Du piège des réseaux sociaux.

J’aimerais vous parler d’un truc qui me chagrine terriblement ces temps-ci: l’état de mal-être dans lequel les réseaux peuvent parfois vous plonger.

mercredie-blog-mode-geneve-piege-reseaux-sociaux-addiciton-blogueuse-bloggeuse-depression-facebook-instagram-snapchatIl fallait bien que je balance une photo d’illustration,
je vous laisse donc apprécier cette impression de profonde réflexion…

Quel est le point commun entre Michelle Phan, Enjoy Phoenix, Alyssa Forever, Song of Style, Zoella, Pixiwoo, Jaleesa Moses ? Ce sont des youtubeuses et bloggeuses plutôt dans le top du game, oui, mais encore ?

Ces personnalités du web sont en effet toutes passées par des états de panique, d’anxiété ou, parfois pire, de dépression.

Ces derniers mois, les vidéos et autres articles « confidence » sur le sujet ont littéralement explosé, si bien que je me suis demandée s’il ne s’agissait pas là DU sujet à la mode à aborder à tout prix avec ses abonnés ! Nous sommes bien entendu tous humains et nous passons probablement tous à un moment donné de notre vie par ce genre d’épreuve… J’ai cependant été surprise de voir toutes ces personnalités du web « s’effriter » psychologiquement dès lors qu’elles atteignaient un certain succès (je vous conseille d’ailleurs, si vous avez le temps, de cliquer sur les liens ajoutés sur le nom de celles que j’ai citées plus haut pour en prendre réellement conscience…).

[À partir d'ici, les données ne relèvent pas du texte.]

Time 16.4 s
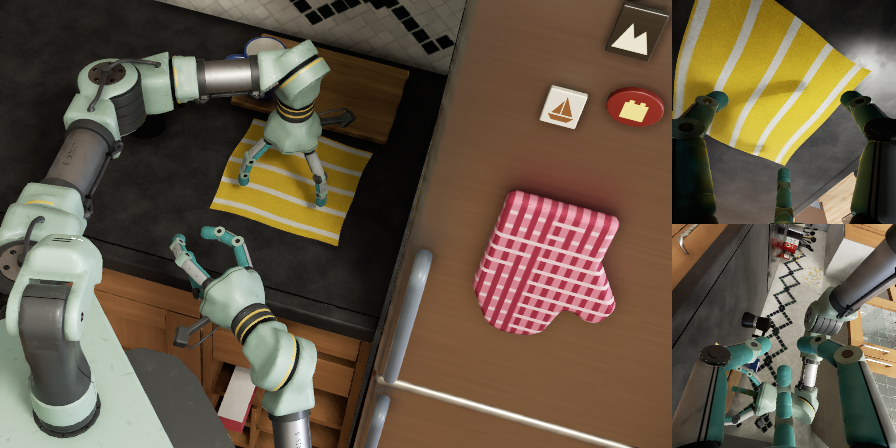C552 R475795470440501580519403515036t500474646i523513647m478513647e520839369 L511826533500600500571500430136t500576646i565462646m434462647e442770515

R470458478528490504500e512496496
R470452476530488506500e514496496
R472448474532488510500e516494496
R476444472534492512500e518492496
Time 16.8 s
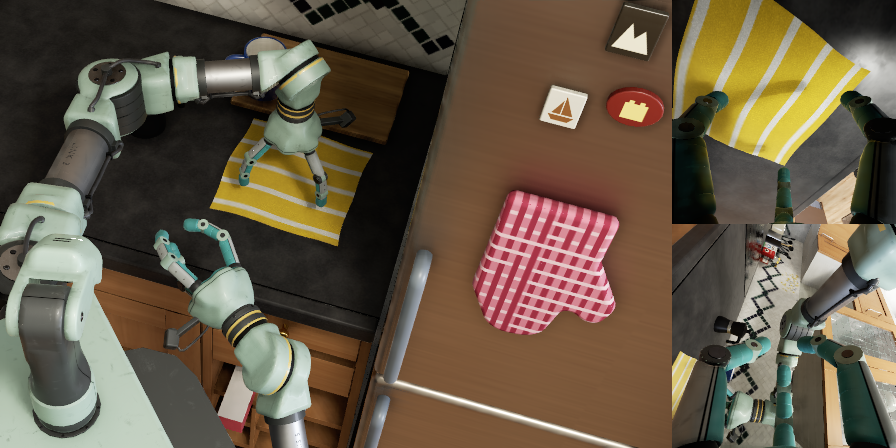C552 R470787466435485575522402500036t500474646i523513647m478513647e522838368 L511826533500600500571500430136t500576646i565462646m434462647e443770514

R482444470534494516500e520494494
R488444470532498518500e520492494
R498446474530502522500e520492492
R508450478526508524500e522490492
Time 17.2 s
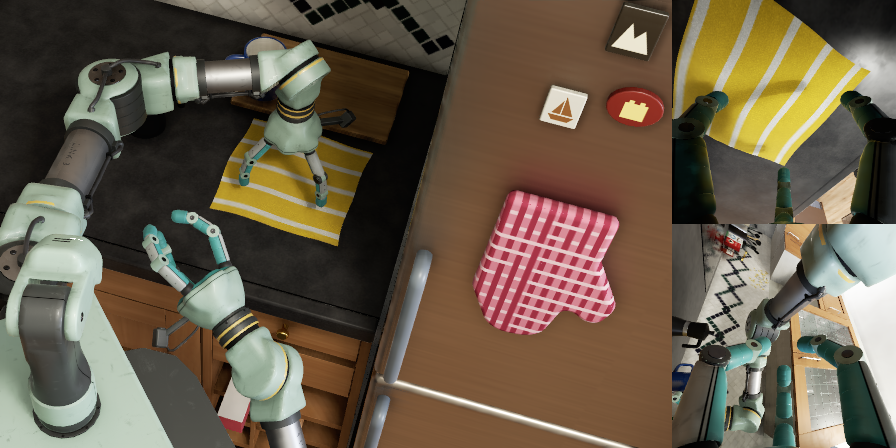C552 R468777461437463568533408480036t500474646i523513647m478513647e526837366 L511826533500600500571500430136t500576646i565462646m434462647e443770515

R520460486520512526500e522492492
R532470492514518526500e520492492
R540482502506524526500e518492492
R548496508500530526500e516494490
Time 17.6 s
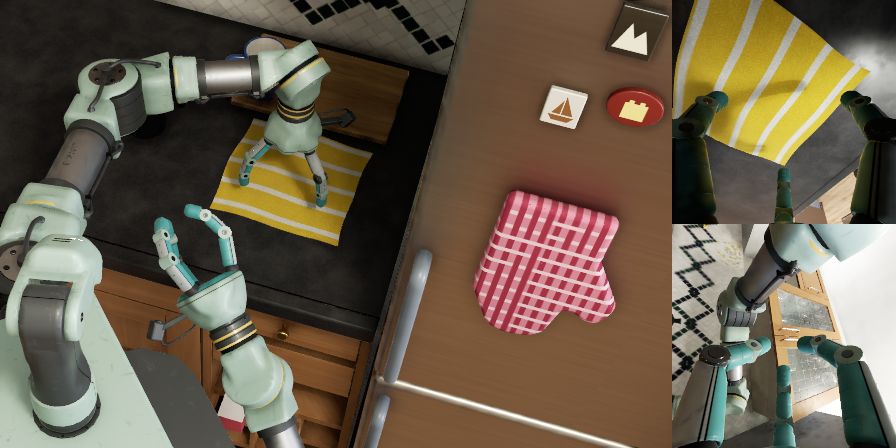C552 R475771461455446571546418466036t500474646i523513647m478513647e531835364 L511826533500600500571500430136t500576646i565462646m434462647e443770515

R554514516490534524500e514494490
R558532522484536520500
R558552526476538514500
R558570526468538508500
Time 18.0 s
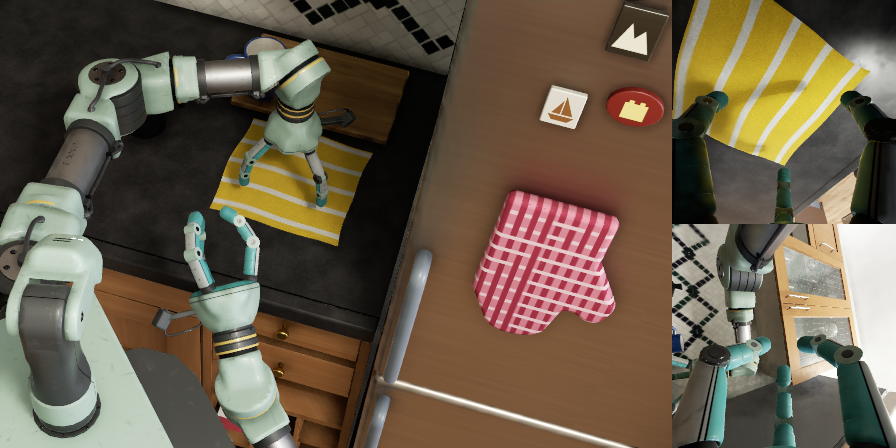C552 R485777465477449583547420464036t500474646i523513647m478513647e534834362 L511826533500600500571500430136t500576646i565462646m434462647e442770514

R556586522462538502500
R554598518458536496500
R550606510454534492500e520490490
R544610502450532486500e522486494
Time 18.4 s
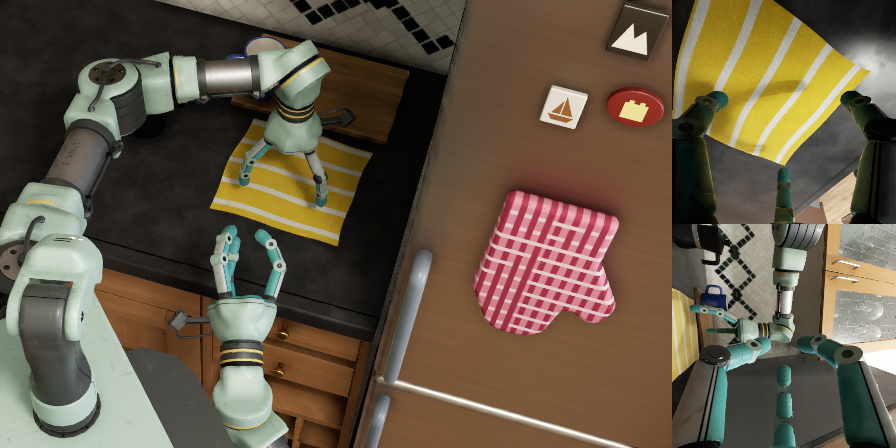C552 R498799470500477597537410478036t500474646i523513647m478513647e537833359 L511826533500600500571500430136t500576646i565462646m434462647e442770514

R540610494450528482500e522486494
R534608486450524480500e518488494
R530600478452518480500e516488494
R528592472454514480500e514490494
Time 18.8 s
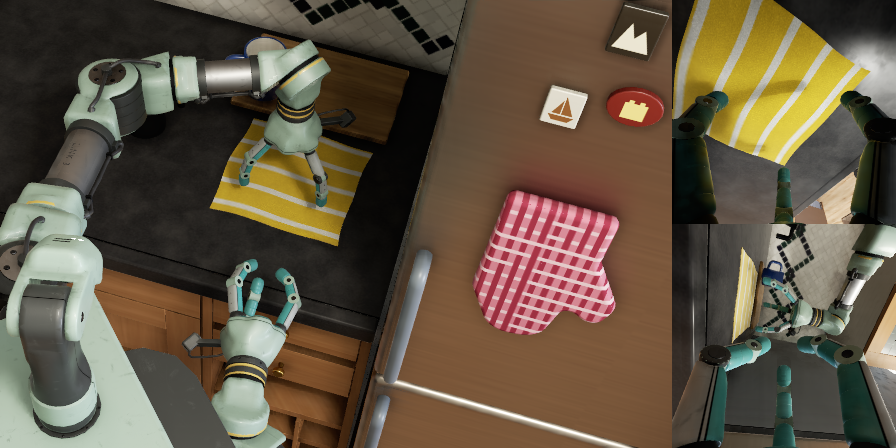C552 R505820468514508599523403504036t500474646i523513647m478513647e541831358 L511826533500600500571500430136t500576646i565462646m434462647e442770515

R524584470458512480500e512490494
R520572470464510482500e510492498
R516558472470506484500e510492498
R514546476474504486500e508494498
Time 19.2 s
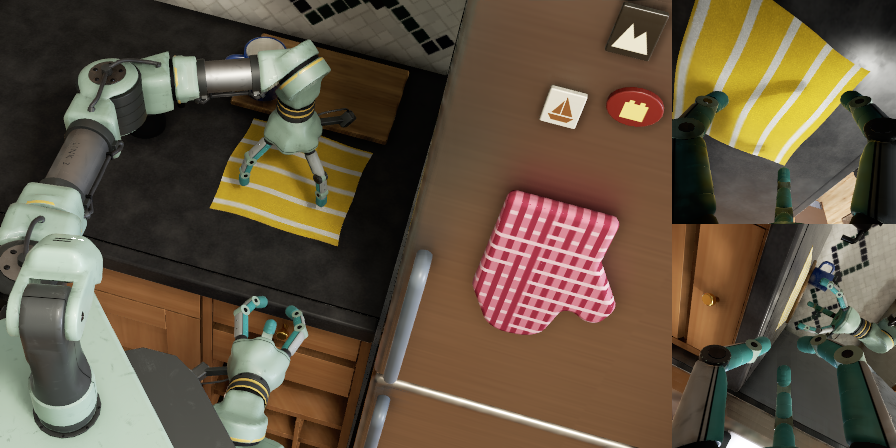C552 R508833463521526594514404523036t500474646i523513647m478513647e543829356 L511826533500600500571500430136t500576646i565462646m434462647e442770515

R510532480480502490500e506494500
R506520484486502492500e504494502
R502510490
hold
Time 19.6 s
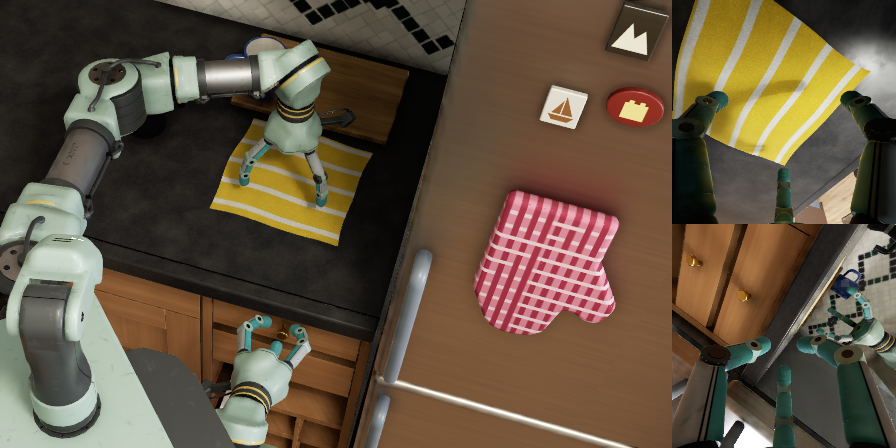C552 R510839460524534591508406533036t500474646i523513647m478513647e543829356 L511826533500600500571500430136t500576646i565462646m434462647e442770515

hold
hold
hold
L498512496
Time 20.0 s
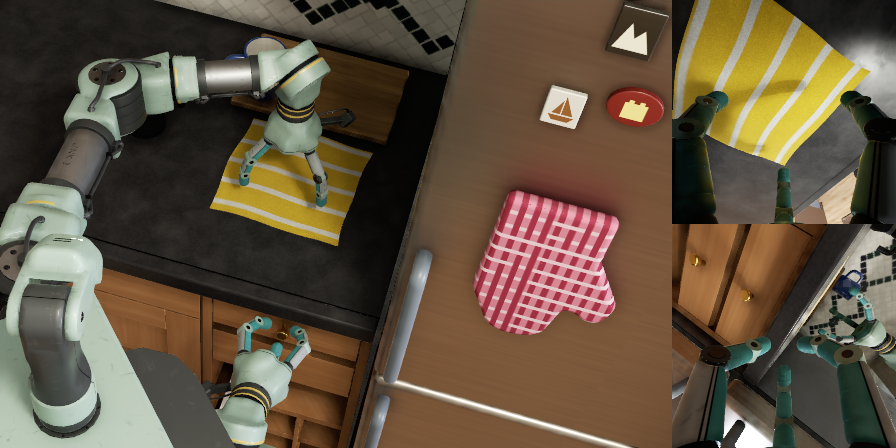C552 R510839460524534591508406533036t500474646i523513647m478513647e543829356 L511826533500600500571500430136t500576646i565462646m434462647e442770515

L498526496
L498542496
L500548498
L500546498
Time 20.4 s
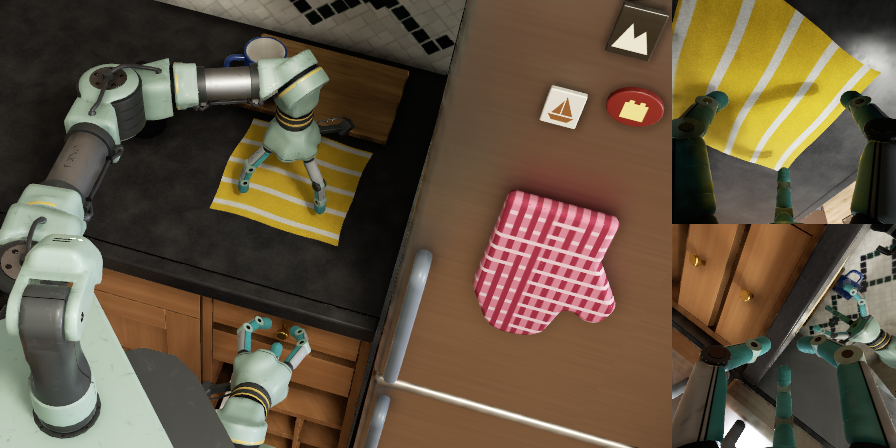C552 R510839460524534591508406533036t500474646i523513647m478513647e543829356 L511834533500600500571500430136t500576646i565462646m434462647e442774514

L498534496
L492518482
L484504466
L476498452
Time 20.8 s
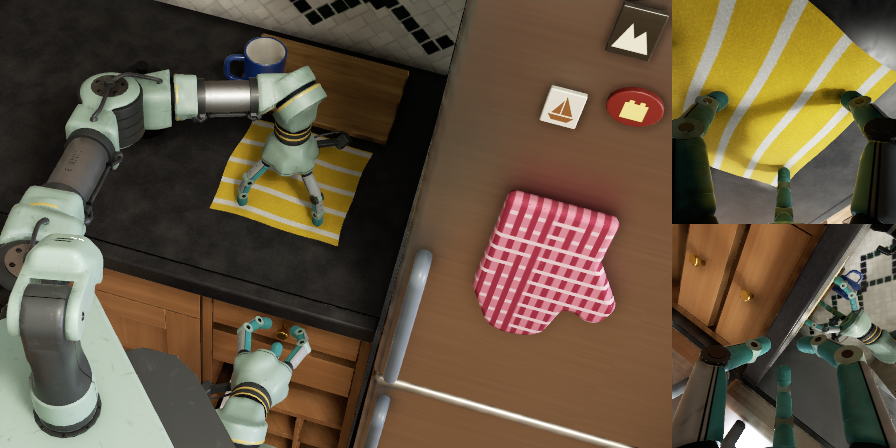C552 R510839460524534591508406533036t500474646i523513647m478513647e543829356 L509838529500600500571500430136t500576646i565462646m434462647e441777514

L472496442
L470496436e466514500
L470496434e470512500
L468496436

Loin de moi l’idée de jouer les psy de comptoir… mais j’avais envie de vous exposer ma petite théorie (d’autant plus que j’ai la particularité d’être à la fois lectrice/abonné et émettrice/blogueuse).

Note pour la suite de cet article: j’utiliserai un « on » général, pour exprimer mon point de vue, mais il ne s’agit pas forcément de ma situation ou de mon expérience.

 

La prison du « soi »

Être influenceur à succès, c’est bien souvent être à la fois son propre produit et son propre support (surtout pour la « nouvelle génération »: les blogueurs, vlogueurs et instagrammeurs qui partagent leur vie quotidienne et non pas forcément de véritables « sujets »). La pression à se mettre en scène existe réellement (elle était d’ailleurs bien moindre avant l’apparition d’Instagram et Snap… d’ailleurs qui se rappelle de l’ère des blogueuses à tête coupée/floutée ou à pseudonyme ? je ne vois personne lever la main parmi les plus jeunes d’entre vous !). Elle provient non seulement des lecteurs (qui en veulent toujours plus, toujours plus souvent et qui vont dans certains cas jusqu’au harcèlement pour témoigner leur impatience !), mais aussi des marques (qui ont tendance à oublier que les blogueurs sont des individus avant d’être des espaces publicitaires à prix avantageux). Autant vous dire que vouloir satisfaire l’appétit insatiable de ces deux parties peut rendre dingue. Autre implication négative: chercher à contenter tous ces publics virtuels – avec du contenu toujours plus « wahou » – peut également faire saturer l’entourage IRL, de la vraie vie. Des histoires de proches « jaloux » de leur ami « influent » et de sa « vie de rêve », j’en aurais à la pelle à vous raconter…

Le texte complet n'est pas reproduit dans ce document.